‘I am, Frank. I have something to ask you and Maggie this evening but I would like to ask you together, if that’s all right with you?’
‘Of course it is, Daisy,’ said Frank.
‘Shh,’ she said as she looked around. ‘You know the trouble we get into for using our real names.’
Daisy wasn’t really angry with Frank, and, with a smile, she picked up the wicker basket and headed off back to the kitchen.
That night, as Daisy sat in Maggie and Frank’s kitchen, she told them her tale in detail.
She left nothing out. She spoke about her abuse at the hands of the priest and the bishop. It had been the very same bishop who had appeared in Maggie’s kitchen and had spoken to her on Christmas night.
‘He told me that I was here for my protection. That I should never tell anyone anything at all about my life in Liverpool. He said that there were some very bad people around and I could suffer the same end as my friend, Molly Barrett, who was murdered in her own outhouse. He really scared me when he said that. Molly was the only person who knew I had seen the murder. I know that on the night she was killed, she had told the policeman about it that very same day. It was the same policeman as brought me here to the convent.’
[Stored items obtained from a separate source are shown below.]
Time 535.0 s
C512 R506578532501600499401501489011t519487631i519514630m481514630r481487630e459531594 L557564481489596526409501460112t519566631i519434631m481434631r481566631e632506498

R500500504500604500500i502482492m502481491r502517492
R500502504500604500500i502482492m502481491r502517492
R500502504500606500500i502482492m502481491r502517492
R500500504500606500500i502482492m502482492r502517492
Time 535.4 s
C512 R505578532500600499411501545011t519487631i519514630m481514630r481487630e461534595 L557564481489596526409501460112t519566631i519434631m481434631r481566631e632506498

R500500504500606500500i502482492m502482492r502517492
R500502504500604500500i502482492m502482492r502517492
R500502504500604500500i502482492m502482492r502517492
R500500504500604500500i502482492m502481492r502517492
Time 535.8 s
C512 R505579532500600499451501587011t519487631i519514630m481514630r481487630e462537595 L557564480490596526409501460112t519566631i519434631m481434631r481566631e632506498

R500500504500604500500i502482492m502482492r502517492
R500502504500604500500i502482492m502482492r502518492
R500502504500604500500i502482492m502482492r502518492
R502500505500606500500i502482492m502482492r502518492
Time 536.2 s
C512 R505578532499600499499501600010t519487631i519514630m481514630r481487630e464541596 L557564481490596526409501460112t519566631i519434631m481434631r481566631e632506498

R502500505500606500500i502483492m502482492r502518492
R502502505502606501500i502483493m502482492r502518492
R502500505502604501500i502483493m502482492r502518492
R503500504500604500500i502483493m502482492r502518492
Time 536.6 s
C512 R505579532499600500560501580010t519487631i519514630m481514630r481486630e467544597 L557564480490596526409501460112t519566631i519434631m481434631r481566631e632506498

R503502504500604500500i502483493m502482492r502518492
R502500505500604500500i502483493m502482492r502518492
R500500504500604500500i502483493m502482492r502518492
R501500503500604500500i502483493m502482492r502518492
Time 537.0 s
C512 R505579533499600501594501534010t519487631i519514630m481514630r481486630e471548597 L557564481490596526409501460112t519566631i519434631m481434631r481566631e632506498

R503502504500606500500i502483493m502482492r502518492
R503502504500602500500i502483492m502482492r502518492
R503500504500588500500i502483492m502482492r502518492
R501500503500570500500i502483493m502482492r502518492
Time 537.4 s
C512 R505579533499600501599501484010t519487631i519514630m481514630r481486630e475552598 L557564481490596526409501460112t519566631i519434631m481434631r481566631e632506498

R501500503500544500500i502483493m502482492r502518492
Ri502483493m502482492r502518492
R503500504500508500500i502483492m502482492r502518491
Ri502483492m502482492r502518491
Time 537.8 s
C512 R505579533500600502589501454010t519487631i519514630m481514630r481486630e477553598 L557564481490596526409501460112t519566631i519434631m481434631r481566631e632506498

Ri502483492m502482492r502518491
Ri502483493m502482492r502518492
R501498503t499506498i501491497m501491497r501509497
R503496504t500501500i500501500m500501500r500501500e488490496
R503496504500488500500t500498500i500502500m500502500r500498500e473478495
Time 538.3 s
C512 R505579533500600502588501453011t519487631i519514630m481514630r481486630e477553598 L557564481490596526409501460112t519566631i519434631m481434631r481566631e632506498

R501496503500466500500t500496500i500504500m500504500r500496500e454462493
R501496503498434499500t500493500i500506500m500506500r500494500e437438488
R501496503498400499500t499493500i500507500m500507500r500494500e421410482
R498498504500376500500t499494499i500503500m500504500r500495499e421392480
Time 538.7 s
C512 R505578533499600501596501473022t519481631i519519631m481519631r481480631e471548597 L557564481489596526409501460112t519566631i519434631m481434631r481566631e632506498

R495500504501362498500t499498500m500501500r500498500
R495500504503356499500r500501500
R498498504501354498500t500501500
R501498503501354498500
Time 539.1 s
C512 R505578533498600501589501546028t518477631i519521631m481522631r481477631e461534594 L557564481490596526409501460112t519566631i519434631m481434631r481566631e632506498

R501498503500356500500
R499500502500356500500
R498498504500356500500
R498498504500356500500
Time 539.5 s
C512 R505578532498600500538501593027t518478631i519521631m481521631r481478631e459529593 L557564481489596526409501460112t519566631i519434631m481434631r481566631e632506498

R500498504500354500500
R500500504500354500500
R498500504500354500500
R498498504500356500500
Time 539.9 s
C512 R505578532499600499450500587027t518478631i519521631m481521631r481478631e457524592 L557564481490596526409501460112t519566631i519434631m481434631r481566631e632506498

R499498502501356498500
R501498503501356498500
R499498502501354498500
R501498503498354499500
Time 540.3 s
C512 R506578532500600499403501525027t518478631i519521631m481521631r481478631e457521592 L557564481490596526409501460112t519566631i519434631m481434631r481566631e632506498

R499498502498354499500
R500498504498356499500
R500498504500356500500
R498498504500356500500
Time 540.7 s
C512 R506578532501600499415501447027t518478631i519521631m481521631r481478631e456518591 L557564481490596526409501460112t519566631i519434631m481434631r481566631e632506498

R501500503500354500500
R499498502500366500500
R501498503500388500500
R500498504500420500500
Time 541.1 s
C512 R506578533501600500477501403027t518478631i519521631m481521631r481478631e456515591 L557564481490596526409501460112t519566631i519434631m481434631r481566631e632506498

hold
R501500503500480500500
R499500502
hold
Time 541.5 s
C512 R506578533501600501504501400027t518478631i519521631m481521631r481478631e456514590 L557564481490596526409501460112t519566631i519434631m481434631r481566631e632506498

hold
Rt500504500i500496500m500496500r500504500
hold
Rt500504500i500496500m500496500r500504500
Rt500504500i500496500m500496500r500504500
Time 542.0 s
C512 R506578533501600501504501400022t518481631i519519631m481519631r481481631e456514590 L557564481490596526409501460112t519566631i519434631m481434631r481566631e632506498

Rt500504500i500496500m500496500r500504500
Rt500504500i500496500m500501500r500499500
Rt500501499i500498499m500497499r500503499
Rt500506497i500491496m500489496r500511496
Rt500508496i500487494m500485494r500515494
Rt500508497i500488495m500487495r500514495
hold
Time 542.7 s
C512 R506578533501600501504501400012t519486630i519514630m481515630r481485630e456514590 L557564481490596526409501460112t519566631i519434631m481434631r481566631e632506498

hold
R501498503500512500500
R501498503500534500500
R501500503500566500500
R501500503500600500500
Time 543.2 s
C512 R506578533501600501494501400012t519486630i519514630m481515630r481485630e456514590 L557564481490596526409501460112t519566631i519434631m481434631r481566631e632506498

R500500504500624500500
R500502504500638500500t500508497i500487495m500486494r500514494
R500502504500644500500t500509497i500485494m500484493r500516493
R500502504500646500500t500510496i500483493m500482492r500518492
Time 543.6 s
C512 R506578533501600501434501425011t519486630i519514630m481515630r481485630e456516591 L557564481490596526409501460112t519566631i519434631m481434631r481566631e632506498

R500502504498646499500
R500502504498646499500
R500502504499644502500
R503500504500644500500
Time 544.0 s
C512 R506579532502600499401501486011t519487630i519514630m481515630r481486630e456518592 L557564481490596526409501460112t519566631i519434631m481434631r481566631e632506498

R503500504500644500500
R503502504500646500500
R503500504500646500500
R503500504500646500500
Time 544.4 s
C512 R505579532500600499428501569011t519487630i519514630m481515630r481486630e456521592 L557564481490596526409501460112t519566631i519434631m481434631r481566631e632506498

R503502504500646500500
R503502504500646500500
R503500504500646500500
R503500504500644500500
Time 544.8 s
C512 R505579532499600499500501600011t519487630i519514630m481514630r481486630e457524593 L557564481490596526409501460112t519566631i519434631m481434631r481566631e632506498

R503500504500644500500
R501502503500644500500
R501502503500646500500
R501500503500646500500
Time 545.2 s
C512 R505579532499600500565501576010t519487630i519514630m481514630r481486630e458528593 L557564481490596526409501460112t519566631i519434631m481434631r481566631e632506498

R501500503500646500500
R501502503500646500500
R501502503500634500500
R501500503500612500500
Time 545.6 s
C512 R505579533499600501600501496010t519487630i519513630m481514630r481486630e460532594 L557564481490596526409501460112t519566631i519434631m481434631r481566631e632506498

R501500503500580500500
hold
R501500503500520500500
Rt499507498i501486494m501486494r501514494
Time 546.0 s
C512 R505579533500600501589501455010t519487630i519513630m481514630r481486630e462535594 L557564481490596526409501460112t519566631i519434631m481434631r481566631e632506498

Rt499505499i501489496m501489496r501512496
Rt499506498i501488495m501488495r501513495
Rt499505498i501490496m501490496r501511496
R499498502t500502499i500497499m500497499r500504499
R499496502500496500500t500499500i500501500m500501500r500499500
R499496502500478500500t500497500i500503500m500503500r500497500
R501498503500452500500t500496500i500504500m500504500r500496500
Maggie and Frank both made a sharp intake of breath. They interrupted only to whisper the words, ‘Yeah, yeah, go on now,’ as encouragement for her to continue.
She told them about Miss Devlin, and how Daisy’s family in Dublin had made contact, wanting her home for Christmas. She told them about Sister Evangelista and the school and all the residents on the four streets. As Maggie poured mug after mug of tea, worried that Daisy might stop, she told them about Maura and Tommy Doherty, and about little Kitty, who, she was sure, the priest had made pregnant, which was why he had been murdered by Kitty’s da, Tommy.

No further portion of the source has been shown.